B2B prospecting, key points:
Sales prospecting: The process of identifying, contacting, and qualifying potential clients to generate business opportunities. It is the first link in the sales pipeline.
Sales prospecting has changed: more channels, more personalization, and more automation. Volume alone no longer works.
Sales prospecting techniques that work today: multichannel sequences, personalization by ICP, social selling on LinkedIn, follow-up automation, and the use of buying intent signals.
Understanding what sales prospecting is in practice means realizing it is not just about making calls or sending emails. It is a structured process with phases, qualification criteria, and metrics.
SalesDose implements sales prospecting as part of the complete sales process, utilizing external or internal SDRs, automation, and CRM tracking.
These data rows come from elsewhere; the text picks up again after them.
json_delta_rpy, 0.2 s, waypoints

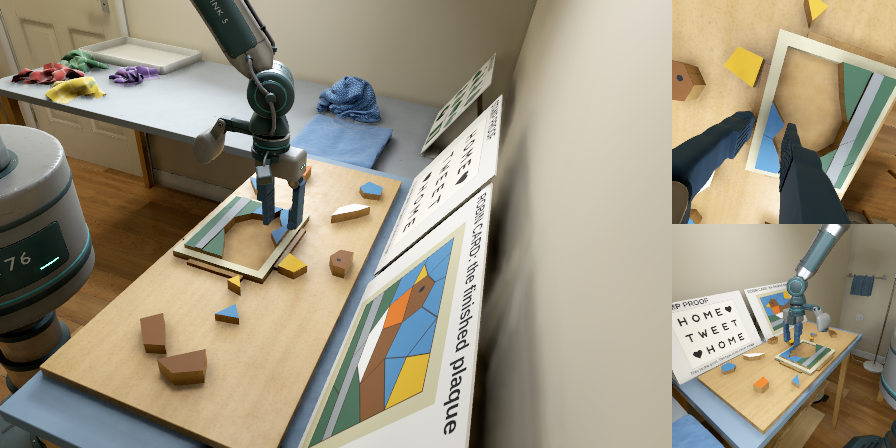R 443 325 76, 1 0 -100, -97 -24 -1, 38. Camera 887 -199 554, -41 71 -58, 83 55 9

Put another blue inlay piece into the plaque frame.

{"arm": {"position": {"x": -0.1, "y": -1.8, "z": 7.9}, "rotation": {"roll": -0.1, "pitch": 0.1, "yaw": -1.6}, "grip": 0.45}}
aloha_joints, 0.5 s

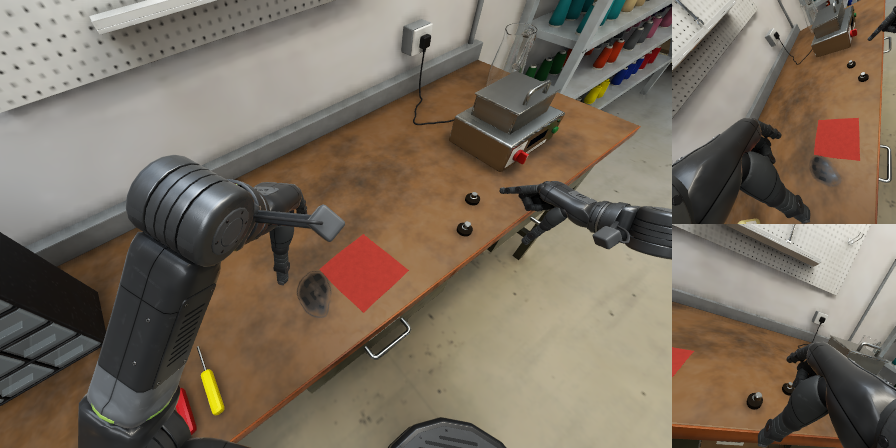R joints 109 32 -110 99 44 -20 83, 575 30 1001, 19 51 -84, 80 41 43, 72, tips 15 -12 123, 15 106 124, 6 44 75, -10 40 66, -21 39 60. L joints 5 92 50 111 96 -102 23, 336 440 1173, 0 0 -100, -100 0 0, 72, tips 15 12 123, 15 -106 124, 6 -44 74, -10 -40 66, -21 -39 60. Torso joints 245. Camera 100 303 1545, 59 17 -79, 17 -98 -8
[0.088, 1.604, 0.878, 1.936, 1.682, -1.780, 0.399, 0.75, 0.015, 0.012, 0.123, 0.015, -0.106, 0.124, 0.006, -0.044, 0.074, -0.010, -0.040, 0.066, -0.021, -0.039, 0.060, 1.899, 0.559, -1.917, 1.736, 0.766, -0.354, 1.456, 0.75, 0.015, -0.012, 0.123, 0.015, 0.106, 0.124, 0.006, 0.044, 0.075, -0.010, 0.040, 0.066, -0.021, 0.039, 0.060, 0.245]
Sales prospecting has changed more in the last three years than in the previous ten. Generic messages go unanswered, bulk emails end up in spam, and cold calls without context generate fewer conversations than before. Teams that continue to use the same techniques from three years ago are working harder to achieve less.
The problem is not that sales prospecting no longer works. The problem is that the techniques that worked when B2B buyers were less exposed to noise are no longer sufficient. The teams generating the most meetings today are those that have updated their methodology: more personalization, more multichannel, and increased use of automation tools to scale without losing quality.
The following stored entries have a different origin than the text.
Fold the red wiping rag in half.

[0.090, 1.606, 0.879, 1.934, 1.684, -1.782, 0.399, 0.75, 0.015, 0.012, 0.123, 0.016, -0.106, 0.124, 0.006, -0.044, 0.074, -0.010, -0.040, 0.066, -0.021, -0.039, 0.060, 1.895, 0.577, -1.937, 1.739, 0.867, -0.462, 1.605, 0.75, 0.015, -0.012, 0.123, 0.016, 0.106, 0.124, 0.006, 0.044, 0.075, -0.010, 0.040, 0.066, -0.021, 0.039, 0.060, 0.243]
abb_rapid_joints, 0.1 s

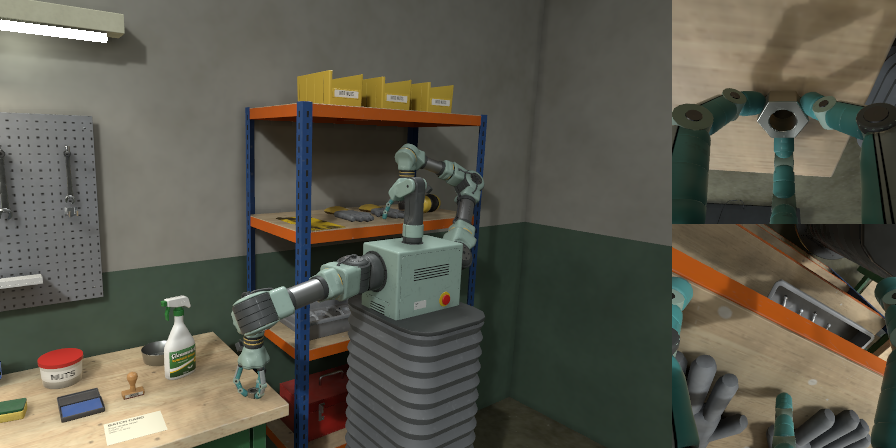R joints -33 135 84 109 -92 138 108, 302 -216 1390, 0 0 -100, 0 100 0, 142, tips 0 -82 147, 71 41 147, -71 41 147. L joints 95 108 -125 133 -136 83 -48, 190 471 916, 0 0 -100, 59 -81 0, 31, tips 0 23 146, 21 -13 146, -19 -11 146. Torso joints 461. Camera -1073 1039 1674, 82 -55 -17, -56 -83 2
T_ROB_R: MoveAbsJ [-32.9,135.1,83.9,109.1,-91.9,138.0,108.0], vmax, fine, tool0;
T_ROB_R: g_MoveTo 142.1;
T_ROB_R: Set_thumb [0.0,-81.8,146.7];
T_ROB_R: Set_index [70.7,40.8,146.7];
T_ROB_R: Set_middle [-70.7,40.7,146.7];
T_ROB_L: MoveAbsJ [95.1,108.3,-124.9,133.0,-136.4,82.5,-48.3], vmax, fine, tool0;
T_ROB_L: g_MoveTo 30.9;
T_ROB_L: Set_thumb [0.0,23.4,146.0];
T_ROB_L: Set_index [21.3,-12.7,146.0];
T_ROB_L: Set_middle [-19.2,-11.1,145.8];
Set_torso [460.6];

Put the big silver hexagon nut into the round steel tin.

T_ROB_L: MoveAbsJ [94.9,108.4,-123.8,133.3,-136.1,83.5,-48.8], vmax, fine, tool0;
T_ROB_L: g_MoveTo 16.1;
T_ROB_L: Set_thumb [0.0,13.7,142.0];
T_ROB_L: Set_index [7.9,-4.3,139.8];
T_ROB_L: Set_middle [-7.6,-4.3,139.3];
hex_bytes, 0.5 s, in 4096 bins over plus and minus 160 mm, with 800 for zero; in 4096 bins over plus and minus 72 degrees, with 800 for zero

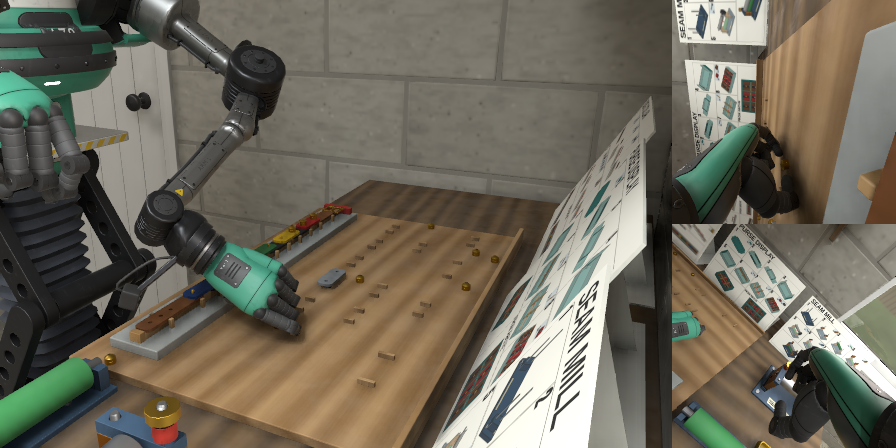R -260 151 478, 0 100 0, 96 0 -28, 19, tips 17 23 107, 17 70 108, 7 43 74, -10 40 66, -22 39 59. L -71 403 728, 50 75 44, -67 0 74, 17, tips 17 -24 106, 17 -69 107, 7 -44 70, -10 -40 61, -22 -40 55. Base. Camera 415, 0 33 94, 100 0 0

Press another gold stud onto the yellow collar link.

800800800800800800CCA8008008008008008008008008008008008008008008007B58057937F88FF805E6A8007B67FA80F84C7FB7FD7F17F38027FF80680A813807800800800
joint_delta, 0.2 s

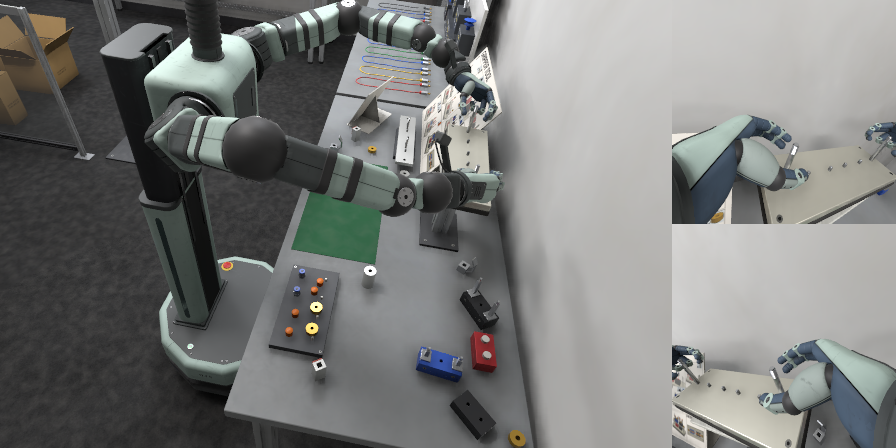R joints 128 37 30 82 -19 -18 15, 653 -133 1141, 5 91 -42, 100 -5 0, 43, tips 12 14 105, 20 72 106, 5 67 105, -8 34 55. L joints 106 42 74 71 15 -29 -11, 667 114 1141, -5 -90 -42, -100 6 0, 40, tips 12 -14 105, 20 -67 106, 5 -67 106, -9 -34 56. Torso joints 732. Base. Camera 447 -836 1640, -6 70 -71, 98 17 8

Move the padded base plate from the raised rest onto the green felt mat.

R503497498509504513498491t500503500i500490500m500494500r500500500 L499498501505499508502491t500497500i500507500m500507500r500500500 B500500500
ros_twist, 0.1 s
In this article, we outline the 10 sales prospecting techniques currently working for B2B teams, what has changed compared to the traditional model, and how to implement them without consuming all your team's time. Based on SalesDose's experience structuring the prospecting efforts of over 100 B2B companies.
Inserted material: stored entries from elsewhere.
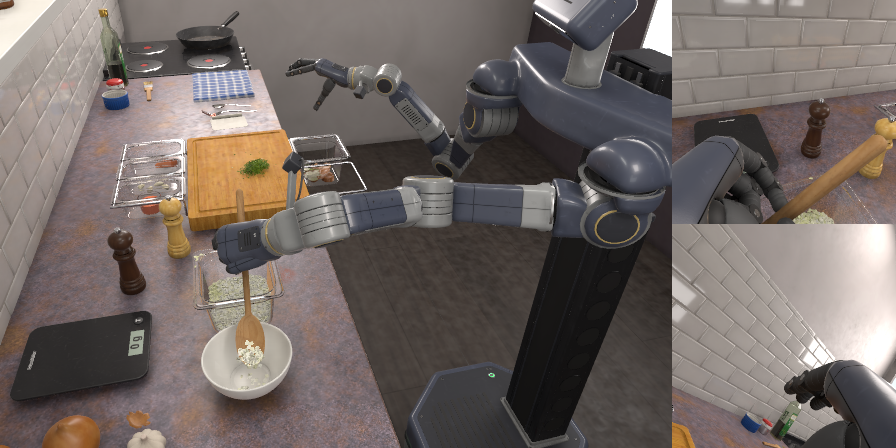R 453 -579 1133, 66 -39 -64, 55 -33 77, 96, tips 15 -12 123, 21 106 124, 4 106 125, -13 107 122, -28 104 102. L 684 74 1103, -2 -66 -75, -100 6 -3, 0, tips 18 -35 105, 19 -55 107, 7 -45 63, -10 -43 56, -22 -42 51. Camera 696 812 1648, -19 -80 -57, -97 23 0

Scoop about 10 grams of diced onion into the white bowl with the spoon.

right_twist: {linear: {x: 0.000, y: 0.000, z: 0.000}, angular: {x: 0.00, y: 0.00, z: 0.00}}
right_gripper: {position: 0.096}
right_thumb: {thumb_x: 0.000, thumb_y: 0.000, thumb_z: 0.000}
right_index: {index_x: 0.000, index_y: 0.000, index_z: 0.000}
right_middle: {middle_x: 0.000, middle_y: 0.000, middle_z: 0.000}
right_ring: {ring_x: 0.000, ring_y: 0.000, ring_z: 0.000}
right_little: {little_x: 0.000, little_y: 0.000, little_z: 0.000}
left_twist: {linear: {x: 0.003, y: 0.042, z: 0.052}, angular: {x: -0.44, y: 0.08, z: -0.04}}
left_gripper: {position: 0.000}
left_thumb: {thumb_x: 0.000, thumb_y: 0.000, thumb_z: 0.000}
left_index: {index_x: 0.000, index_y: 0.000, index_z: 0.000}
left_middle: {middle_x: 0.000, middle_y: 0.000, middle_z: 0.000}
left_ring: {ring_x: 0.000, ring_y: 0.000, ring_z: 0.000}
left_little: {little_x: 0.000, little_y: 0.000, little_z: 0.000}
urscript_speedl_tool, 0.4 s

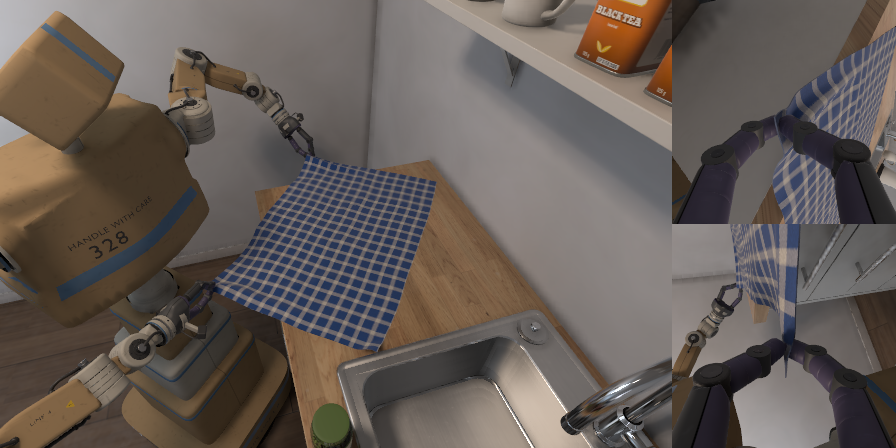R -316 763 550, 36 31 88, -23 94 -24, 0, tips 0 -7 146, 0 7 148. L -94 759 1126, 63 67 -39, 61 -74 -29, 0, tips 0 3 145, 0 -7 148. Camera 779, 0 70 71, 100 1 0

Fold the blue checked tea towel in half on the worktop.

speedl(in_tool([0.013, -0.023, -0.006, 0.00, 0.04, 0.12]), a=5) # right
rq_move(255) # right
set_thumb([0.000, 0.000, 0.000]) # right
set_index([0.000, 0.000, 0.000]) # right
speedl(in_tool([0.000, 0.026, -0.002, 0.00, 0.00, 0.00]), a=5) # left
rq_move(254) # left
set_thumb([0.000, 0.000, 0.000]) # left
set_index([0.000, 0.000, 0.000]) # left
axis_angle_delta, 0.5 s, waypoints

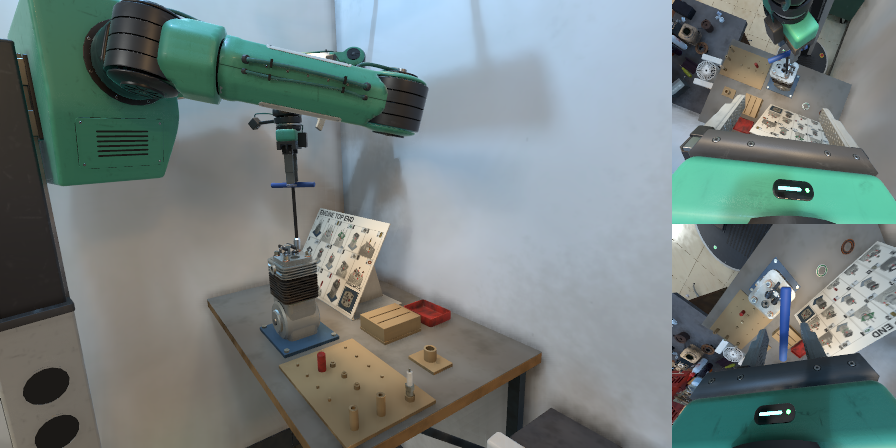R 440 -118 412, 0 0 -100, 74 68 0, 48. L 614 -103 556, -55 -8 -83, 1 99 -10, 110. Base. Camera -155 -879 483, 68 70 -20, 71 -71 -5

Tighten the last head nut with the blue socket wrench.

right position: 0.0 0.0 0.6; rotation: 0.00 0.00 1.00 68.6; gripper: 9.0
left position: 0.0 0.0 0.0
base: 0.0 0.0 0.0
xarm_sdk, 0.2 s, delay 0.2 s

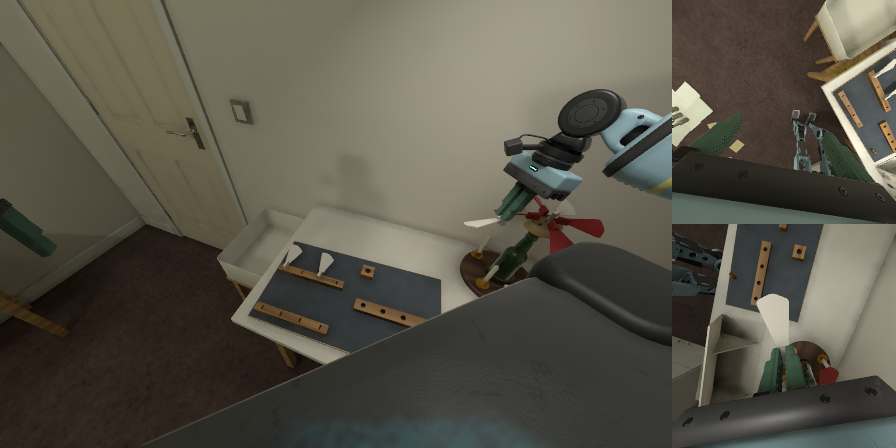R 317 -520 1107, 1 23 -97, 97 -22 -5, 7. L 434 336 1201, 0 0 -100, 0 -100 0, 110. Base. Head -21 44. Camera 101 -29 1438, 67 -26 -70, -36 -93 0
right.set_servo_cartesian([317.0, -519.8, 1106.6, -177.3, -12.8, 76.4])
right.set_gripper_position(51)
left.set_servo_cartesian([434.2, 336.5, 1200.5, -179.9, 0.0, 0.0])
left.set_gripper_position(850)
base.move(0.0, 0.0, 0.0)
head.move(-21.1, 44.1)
What is sales prospecting and what has changed in B2B
Sales prospecting is the process of identifying target accounts, proactively contacting them, and qualifying if there is a fit before investing time in a meeting. It is the activity that feeds the pipeline when there is not enough inbound or when you want to grow faster than inbound allows.
Understanding what sales prospecting is today means understanding that it has evolved. Previously, prospecting was mainly telephone-based: contact lists, cold calls,-generic scripts. It worked because buyers were less exposed. Today, the B2B buyer receives dozens of prospecting messages a week. Attention is the scarce resource.
Understanding what sales prospecting is today means understanding that it has evolved. Previously, prospecting was mainly telephone-based: contact lists, cold calls, generic scripts. It worked because buyers were less exposed. Today, the B2B buyer receives dozens of prospecting messages a week. Attention is the scarce resource.
Teams generating the most qualified meetings are those that have adapted their sales prospecting to this new context: shorter, more personalized messages with more context regarding the client's problem, distributed across multiple channels in a coordinated manner.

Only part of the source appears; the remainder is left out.